Celebration of a life well-lived

27 February 2009 - 02:00
By unknown

As news of the death of Welekazi Beauty Mahlalela's spread in and around her Tshiawelo home in Soweto this week, scores of youths and the not-so-young gathered and broke into struggle songs and dance. It was a celebration of a life well-lived.

As news of the death of Welekazi Beauty Mahlalela's spread in and around her Tshiawelo home in Soweto this week, scores of youths and the not-so-young gathered and broke into struggle songs and dance. It was a celebration of a life well-lived.

The youth who thronged to Mahlalela's home wwere a spontaneous celebratory salutation to a person who had extended her motherly care and the warmth of her home to more than her own children during the dark days of apartheid.

As a staunch member of the ANC all her life, she was destined to be an activist. Her home offered a sanctuary to student activists during the Soweto 1976 uprisings. While some fled the country to pursue an armed struggle against apartheid, those that remained always found in Mahlalela's home a place that doubled up as a dispute resolution and relief centre.

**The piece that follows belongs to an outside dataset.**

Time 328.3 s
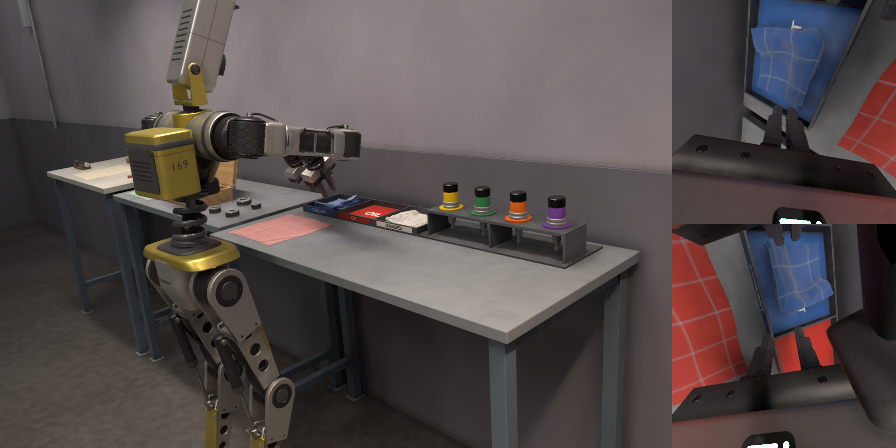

The community benefited immensely from her leadership. She helped in setting up small enterprises for the unemployed, culminating in her nomination in Sowetan's Community Builder for the Year Awards in the early 1990s. Mahlalela was born a twin in eNgcobo, in the former Transkei, in 1930. She came to Johannesburg in the mid-1950s to take up a teaching post. This is where she met and married her late husband, Dr Nghunghunyani Mahlalela.

They had six children.

She became ill with respiratory and cardiac problems early last year but her condition deteriorated towards the end of the year. She was admitted to Chris Hani- Baragwanath Hospital on February 16. She died the next day.

Her service at St Hilda's Anglican Church in Senaoane, Soweto, tomorrow, starts at 8am. She will be buried at Lenasia Cemetery.